MAY 17 2000
by Ron Nachmann, Times Music Critic

WHEN I FIRST heard about plans for the recent first annual San Francisco Electronic Music Festival, two questions ran through my head. One, what's taken so long? And two, who's gonna watch a festival of people sitting at their machines playing what would strike the average listener as noise?

To the first point, a history check reveals that San Francisco's electronic music scene was forged all the way back in 1961, when composers Morton Subotnick, Ramon Sender, Terry Riley, and Pauline Oliveros pooled their equipment to create the Tape Music Center, which later got moved to Mills College. Almost 40 years later, the idea of celebrating the scene at first seemed to me like scrunching a candle into a Tootsie Roll and offering it up as a birthday cake.

Secondly, it was only when groovers like the Chemical Brothers, the Crystal Method, and ­ at the most austere ­ Kraftwerk revitalized the notion of live knob twiddling that this generation worked up enough patience with watching artists pressing buttons to rev up the dance. Who's gonna be moved when the beat disappears and we go abstract?

Well, my doubts were shot the hell down, and I'm more than glad. Curated by local composer Chris Salter and a collective of some of this city's best-known composers, the first SFEMF proved to be a deftly run grassroots tribute to S.F. electronic music's past and present, bringing out sizable crowds to its three nights at cell space, a funky artist co-op in the Mission. And that Tootsie Roll became a nice, thick slice of devil's food by the first night.

The past, as represented by veteran composers like Kenneth Atchley and Alvin Curran, provided crucial context. Curran's "Endangered Species," a masterful maximalist work for piano and triggered sampler, seemed to vacuum the world of sound into his keyboard. Atchley's "recast" saw him process the tinkling sounds of fountains into cavelike atmospheres, throbbing blankets of low tones, and overwhelming walls of feedback.

Although the festival was largely bereft of artists identified with the city's imploding club and rhythmic electronic music scene, the festival did feature dance music ­ or, actually, music made out of dance. Miya Masaoka played her koto and triggered the manipulation of its sound by gracefully waving her arms across laser sensors; similarly, Donald Sweringen wove orchestral stabs and piano lines together via light sensors as he conducted his phantom ensemble. Later, Pamela Z ­ with her body synth, conjuring her own vocals seemingly out of thin air ­ joined the two onstage to form the trio sensorChip.

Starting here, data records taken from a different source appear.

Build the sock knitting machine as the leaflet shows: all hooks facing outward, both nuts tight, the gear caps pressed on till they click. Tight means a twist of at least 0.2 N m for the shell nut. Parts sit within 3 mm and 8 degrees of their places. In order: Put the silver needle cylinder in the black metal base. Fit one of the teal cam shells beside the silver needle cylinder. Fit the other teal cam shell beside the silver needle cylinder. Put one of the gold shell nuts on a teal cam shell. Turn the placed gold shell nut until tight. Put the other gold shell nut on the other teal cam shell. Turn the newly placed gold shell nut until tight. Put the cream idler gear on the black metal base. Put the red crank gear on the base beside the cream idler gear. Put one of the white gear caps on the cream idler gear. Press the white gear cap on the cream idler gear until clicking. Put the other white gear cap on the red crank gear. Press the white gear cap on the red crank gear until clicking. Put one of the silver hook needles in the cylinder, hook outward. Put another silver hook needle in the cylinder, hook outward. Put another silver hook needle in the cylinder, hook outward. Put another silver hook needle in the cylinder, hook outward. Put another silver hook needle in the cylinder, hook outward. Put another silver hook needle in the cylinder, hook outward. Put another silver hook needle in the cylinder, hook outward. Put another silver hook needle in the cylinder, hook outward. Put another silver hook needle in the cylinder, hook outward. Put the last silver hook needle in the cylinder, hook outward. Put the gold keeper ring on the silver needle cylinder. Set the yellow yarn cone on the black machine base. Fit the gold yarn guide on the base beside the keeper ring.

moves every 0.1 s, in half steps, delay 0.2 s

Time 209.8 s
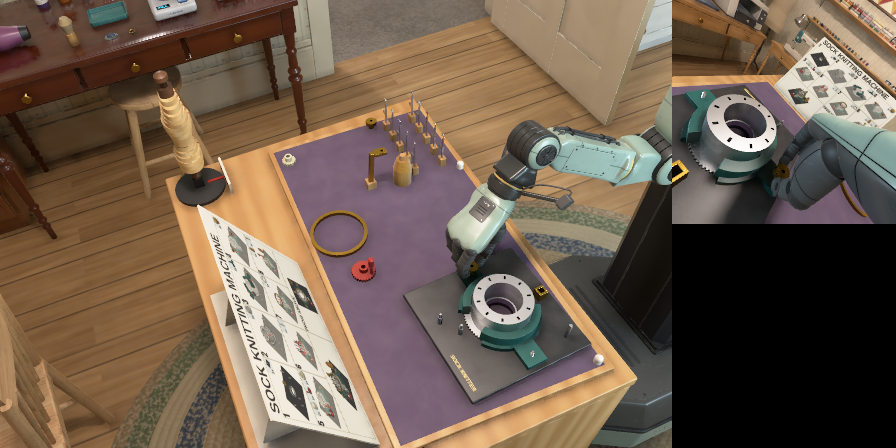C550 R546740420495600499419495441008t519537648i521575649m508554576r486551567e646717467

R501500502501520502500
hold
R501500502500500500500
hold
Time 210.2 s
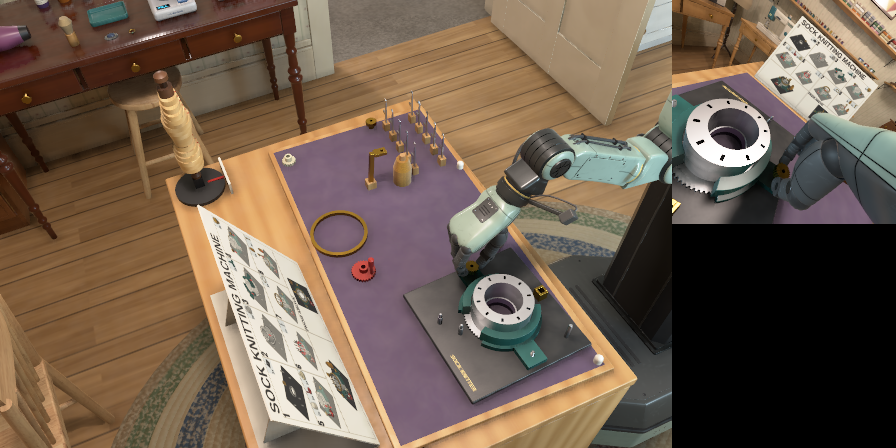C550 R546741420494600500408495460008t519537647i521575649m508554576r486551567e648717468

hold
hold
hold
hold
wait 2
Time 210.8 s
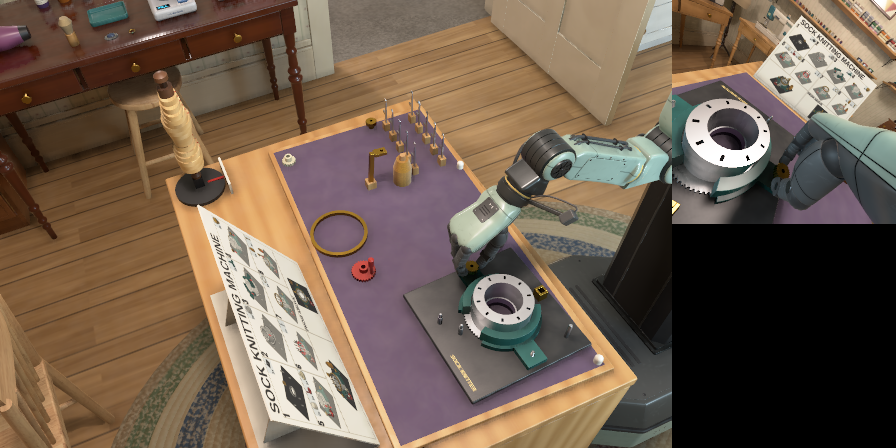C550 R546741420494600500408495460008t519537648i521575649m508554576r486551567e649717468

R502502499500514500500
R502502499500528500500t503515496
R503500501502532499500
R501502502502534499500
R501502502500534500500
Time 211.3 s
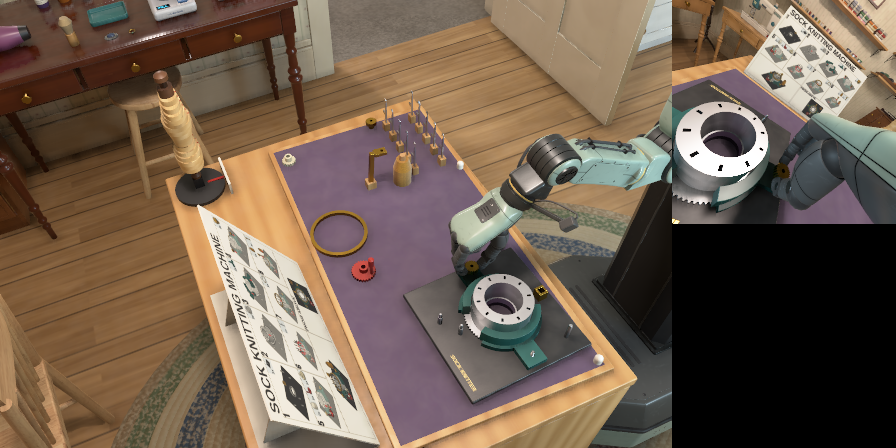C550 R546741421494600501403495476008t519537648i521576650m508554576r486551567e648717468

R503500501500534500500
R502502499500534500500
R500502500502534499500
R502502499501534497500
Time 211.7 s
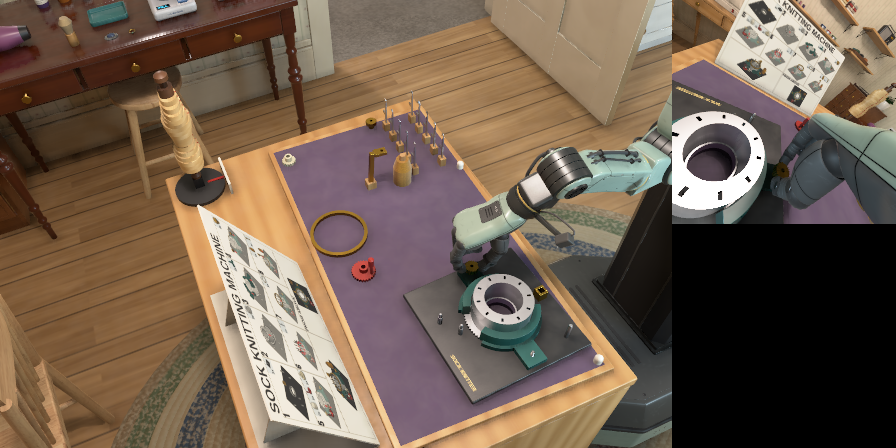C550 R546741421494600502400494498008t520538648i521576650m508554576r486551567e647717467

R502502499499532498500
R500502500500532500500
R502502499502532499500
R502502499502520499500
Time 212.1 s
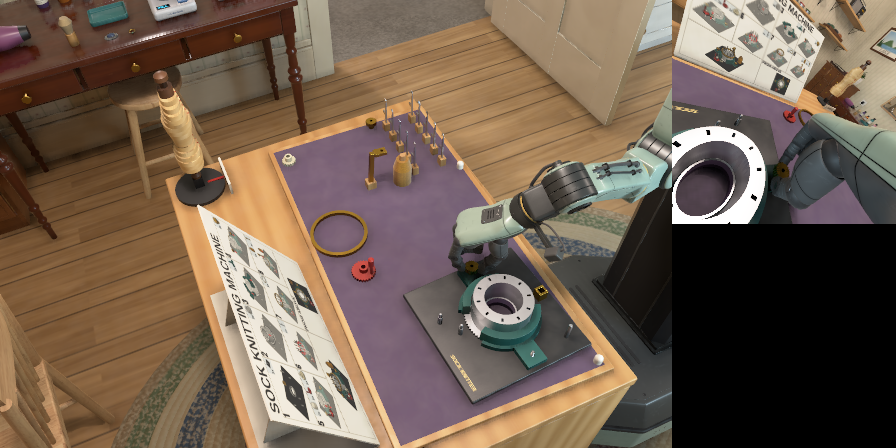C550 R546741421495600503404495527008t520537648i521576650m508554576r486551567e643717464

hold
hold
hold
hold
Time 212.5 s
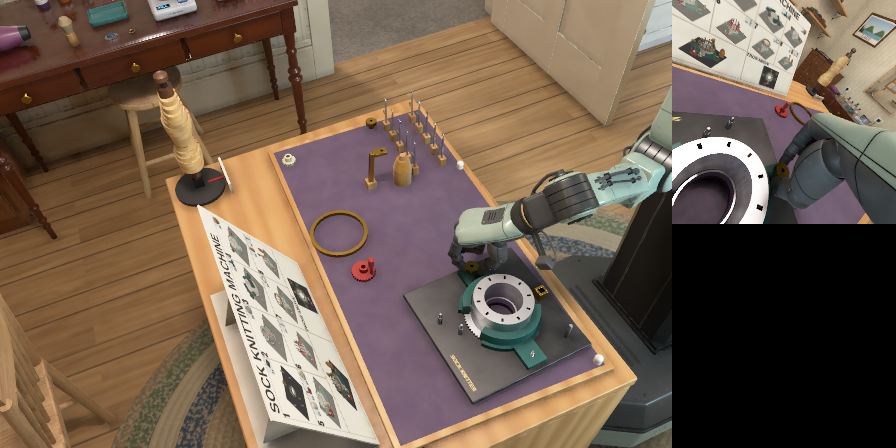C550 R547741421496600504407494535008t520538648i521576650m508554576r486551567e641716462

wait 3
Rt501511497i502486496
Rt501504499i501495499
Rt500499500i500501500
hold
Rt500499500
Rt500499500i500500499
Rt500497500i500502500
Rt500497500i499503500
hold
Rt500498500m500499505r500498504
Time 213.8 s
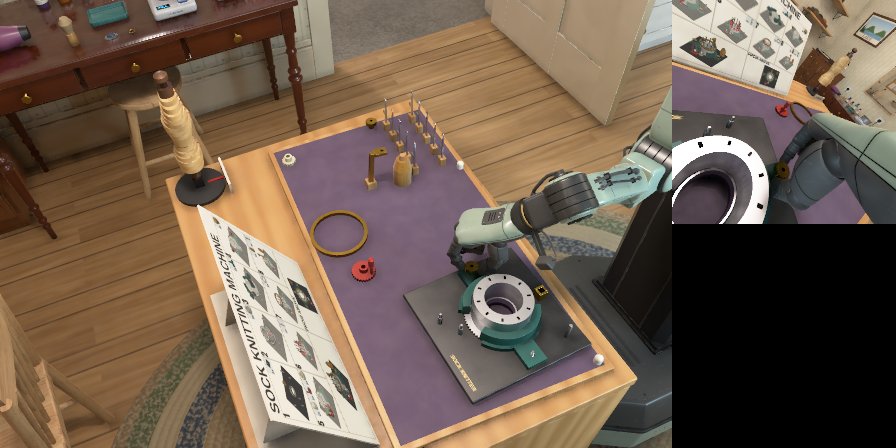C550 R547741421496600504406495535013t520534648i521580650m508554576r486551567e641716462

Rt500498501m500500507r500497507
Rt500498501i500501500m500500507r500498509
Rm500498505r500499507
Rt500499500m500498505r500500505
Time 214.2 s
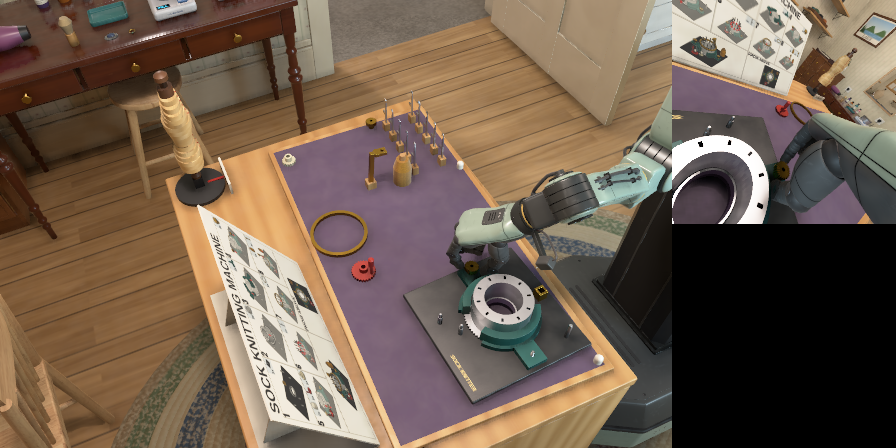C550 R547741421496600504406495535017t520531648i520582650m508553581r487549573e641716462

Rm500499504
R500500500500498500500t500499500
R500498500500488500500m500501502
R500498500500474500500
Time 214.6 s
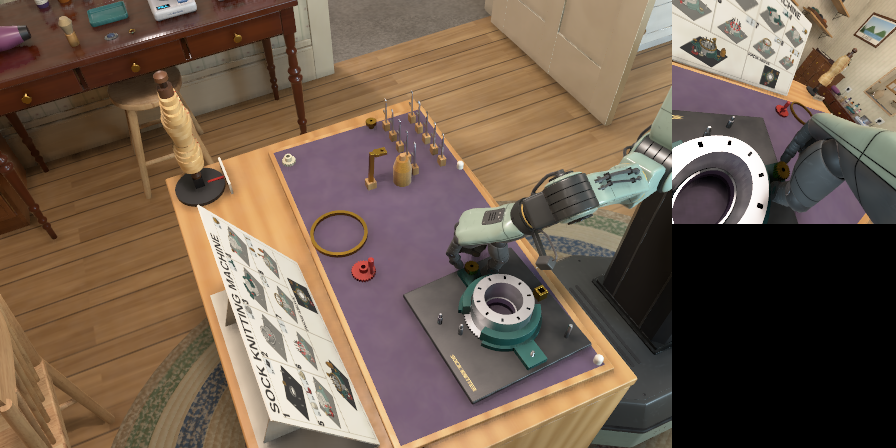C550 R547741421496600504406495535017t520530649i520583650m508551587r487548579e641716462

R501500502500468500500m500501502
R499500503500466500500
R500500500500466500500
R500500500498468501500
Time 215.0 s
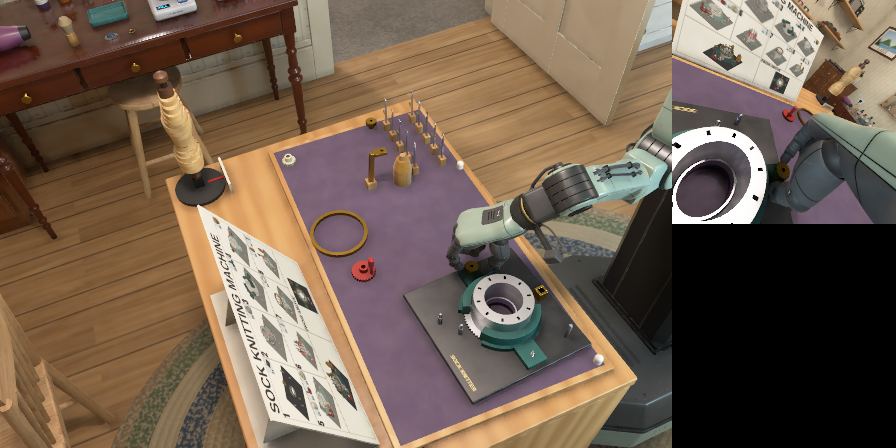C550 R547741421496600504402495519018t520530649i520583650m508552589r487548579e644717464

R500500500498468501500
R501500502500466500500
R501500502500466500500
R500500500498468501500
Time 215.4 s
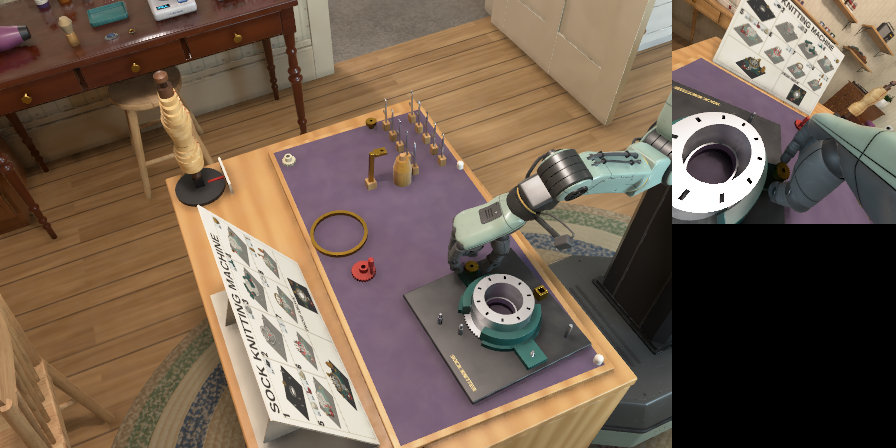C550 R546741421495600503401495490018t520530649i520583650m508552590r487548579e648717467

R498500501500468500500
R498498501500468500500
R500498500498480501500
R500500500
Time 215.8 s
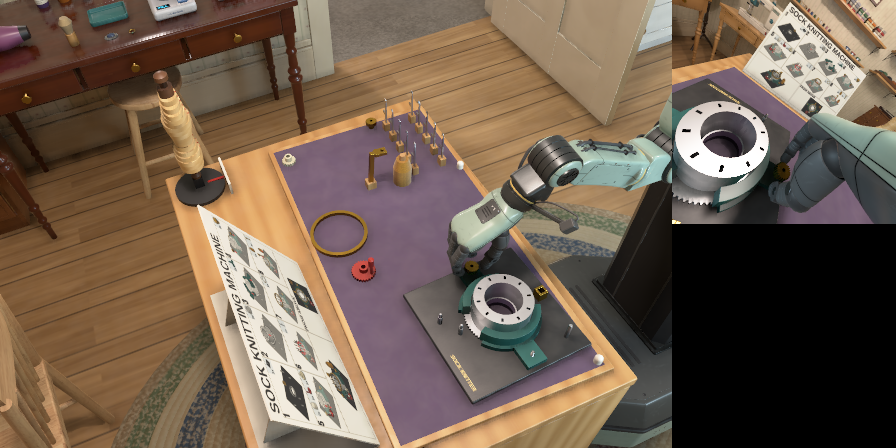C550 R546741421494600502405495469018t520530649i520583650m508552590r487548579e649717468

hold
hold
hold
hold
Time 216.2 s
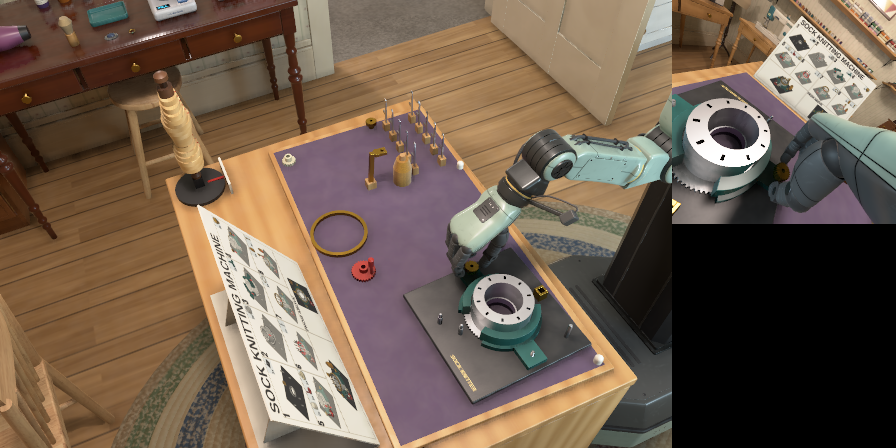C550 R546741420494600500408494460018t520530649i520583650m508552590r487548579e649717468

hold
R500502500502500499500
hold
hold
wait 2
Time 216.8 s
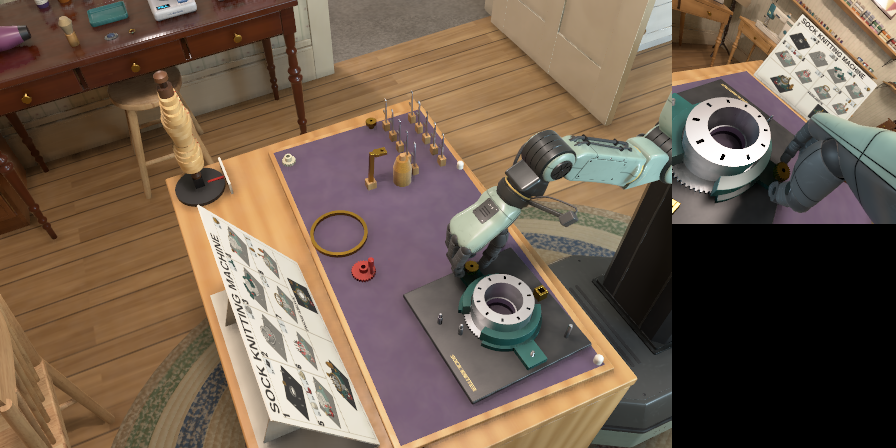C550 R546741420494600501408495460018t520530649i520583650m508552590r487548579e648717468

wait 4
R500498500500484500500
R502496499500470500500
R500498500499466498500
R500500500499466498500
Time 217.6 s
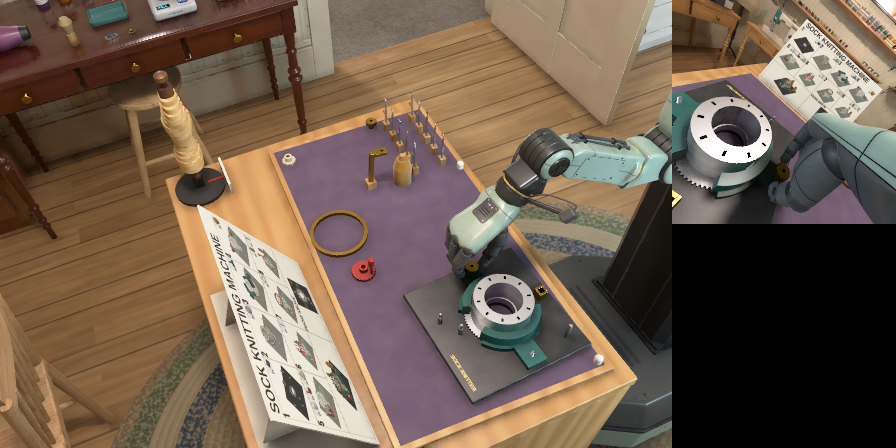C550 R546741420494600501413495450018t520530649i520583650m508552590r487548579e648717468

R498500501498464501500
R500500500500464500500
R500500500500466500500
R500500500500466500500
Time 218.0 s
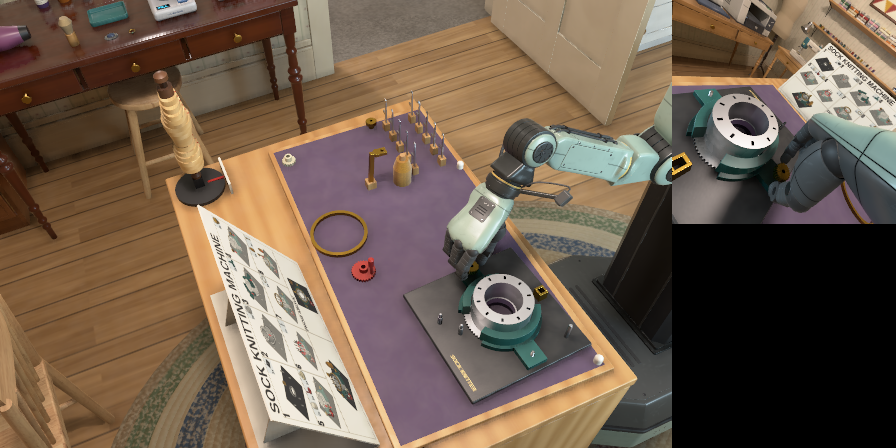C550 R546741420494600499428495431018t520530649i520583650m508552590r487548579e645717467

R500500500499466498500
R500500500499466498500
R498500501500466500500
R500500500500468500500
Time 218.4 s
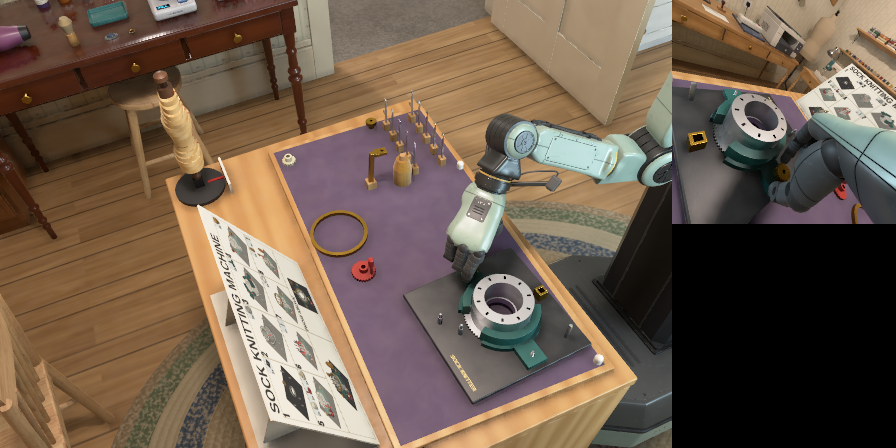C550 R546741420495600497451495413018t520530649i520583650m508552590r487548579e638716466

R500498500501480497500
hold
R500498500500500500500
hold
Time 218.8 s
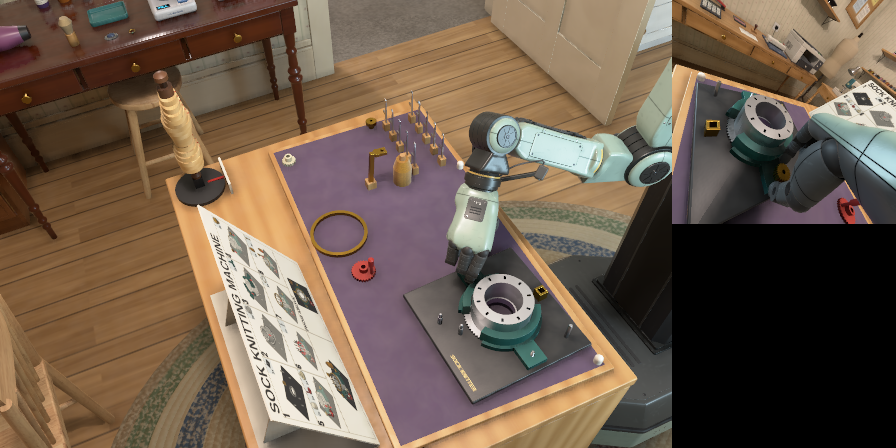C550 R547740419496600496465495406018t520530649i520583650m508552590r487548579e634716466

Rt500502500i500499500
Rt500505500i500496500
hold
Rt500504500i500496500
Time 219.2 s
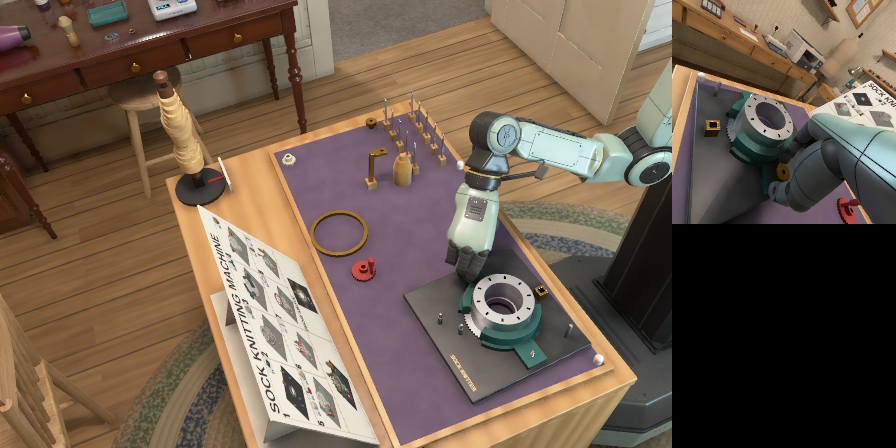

Plus, the beat didn't simply disappear. Its influence reared up marvelously in two works by another veteran composer, Carl Stone. He came up aces with two Max software treatments of the hit disco tune "Barbie Girl," by Scandanavian outfit Aqua. In his first improv, "Sripraphal," Stone wrung the tune's opening four-note synth line into a hypnotically pounding noise talisman; on the second, "Flint's," he munched on more of the tune's familiar arrangements. Besides having the honor of playing the only piece in the festival that had a couple of folks dancing in the aisles, Stone's jam spoke for a slightly older generation of electronic composers able to do sonic battle with this year's Funkstörung or Squarepusher.

Sure, I found some holes: Dan Joseph's anti-firearm sample fest "Got Guns" lost a bit of its subtlety in its rhetoric, while Steev Hise's ritualistic performance "Familiar/Signifier #2" just missed the mark. But overall Salter and crew have done quite a decent job of narrowing the global focus of similarly minded annual Bay Area events (like the electroacoustic Other Minds Festival) and for once putting the spotlight on a fraction of the future-music talent that daily walks among us.